「現場を変える」系の話を聞くと、すばらしくて、自分の現場も!と思いますよね。
いわゆるSI業界から転職して、まだ1年も経っていませんが、僕もそのころ、そう思っていました。 でも、できなかった。
自分の力不足もあったのかもしれない。 もっとできることがあったのかもしれない。
そう思いながらも、転職して本当によかったと思っている自分もいます。 転職せずもっとがんばっていたらよかったかも、と思ったことは「一度もない」のもまた現実なんです。
「環境だけ変えても何も変わらないよ」と、尊敬する先輩の一人が、働き始めて間もない頃、僕に言ってくれました。 これも正しい、今でもそう思います。
結局、正しいことというのは無数にあり、それはコンテキストの違いによって、より「ベター」なことだけがあって、「ベスト」なんてないわけですよね。
「現場を変える」ことに、自分の人生の時間をどれくらい費やしてもいいと考えているのか、その整理は必要です。 ソフトウェアエンジニアとして、自分は何を実現したいと考えているのか。 そして、現場を変えることはその実現とベクトルを同じくしているのか、それとも違うのか。
そういったことの整理で、選択肢を選ぶコンテキストは変わる。
SIは終わってる、Web業界に変わるべき、なんて主張は、心地よさを感じる反面、違和感も覚えるわけです。
現場を変えることに注力し続けるというのも、美談にはなりますが、本来できたかもしれなかったことができないことも起こりえます。 「いつまでに」「どんなことが」できていなかったら、現場を変えることをやめるというタイムボックスも必要なわけです。 この設定がないから、疲れてしまったりするのかな、と思います。
新しい技術を紹介していく、違ったプロセスもあることを知ってもらう。とてもいいことだと思います。 けれど、もしその技術をもう知っている人たちに囲まれていたら?そのプロセスを実践しているチームに入ったら? ワクワクしません??

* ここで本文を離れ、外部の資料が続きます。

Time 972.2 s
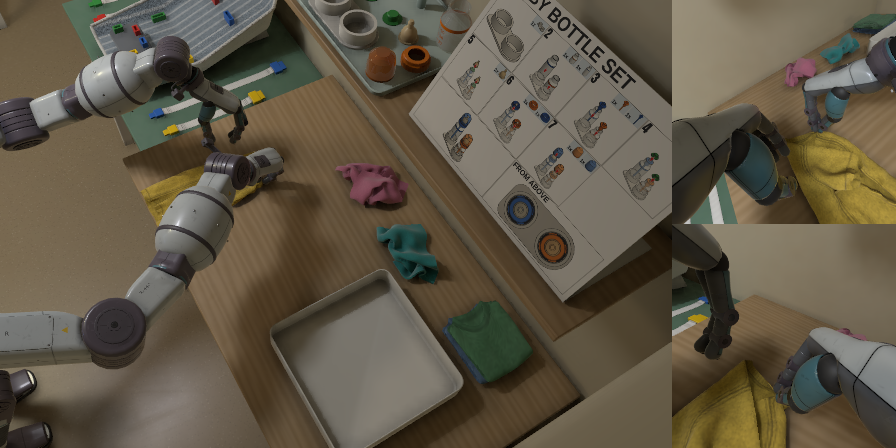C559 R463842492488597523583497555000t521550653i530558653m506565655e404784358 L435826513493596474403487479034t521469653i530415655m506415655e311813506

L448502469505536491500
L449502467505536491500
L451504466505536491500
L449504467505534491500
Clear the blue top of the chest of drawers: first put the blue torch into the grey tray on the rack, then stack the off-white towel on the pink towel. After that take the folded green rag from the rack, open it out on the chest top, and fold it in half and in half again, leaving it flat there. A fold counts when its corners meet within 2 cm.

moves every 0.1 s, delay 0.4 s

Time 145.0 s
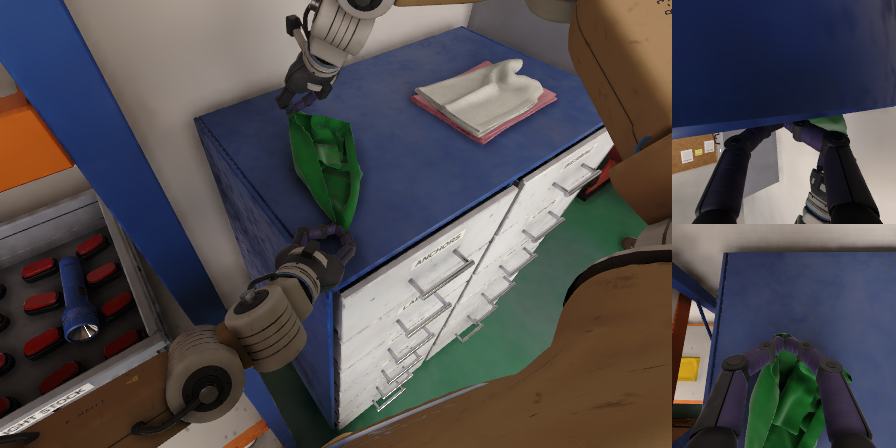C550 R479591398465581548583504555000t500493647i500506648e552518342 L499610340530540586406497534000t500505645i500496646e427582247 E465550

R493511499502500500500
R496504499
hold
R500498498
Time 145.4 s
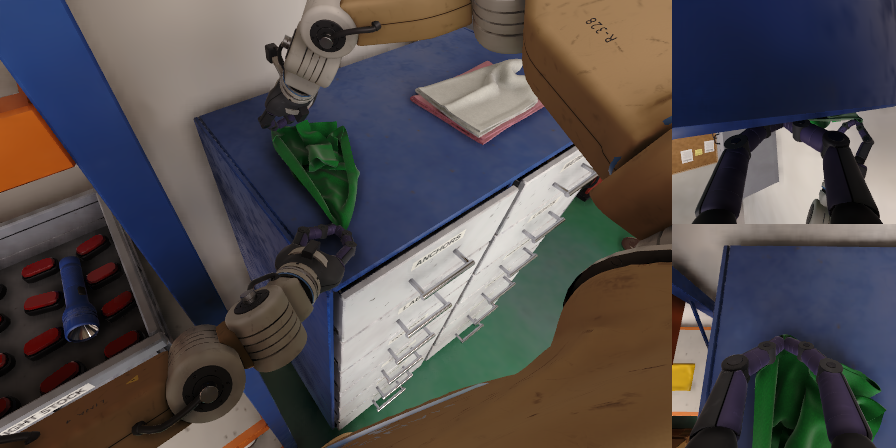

SIと言葉のステレオタイプで考えるなら、その外にこそ、ワクワクする世界があるのは事実です。 もちろんユートピアではなく、そこには違うプレッシャーやシビアさがあります。
僕の個人的な例えでは、プロサッカー選手です。 もし、自分の力量が上がってきたとして、アマチュアチームでJリーグ昇格を目指すのか、ということなんです。 やっぱりアマチュアチームなら、他プレーヤーの力量、チーム施設の充実度など、もろもろプロチームに劣ります。 チームスポーツは、1人だけすごくても試合に勝てないんです。 もしメッシだったとしても、周りがバルサの選手で当然「みんなすごい」の上でさらにすごいだけです。 そこでJリーグを目指していたら、昇格なんてする前に選手生命が終わりを迎えるかもしれない。
もし自分がビッグクラブを目指していたら? 少なくともスカウトが見に来るレベルの試合に出ないと、チャンスはゼロのまま。
より高いリーグに行けば、監督、コーチも優秀で、指導によってさらなる開花も望める。練習の効率や打ち込める環境があるわけです。 移籍が悪、なんて誰も言えないはず。
もちろん、より高いリーグに行って、力量が足りなくて試合にまったく出られない可能性もあります。 だからって、ずっとアマチュアチームで得点王をとっていればそれで満足か、ということです。
僕は、ときには直感や自分の心の声に従って動くのもいいのではないか、と考えています。 自分がソフトウェアエンジニアとして優先したいことは何か、それをしっかり持つことが大事です。
僕の目標は、「どんなにニッチな分野でもいいので、ソフトウェアエンジニアとして世界一になる」ことです。 今のレベルから考えると、鼻で笑われるレベルですね。若くてすごい方がたくさんいますから。
別のリーグに行っても活躍できるように、プレーヤーとして磨きをかけておく。 現場を変えられない奴が次の現場で活躍できるわけがない的なことを言う人は、結局その人こそ現場を変えていない人ということです。別のリーグに行けない人でしかないわけです。
モヤモヤ考えていたことをちょっとまとめてみました。 取り留めもない文章ですね。
最後に、僕は現場を変える努力を否定しているつもりは決してありません。 ただ、現場を変えるストーリーだけがサクセスストーリーではない、ということを言いたかったのです。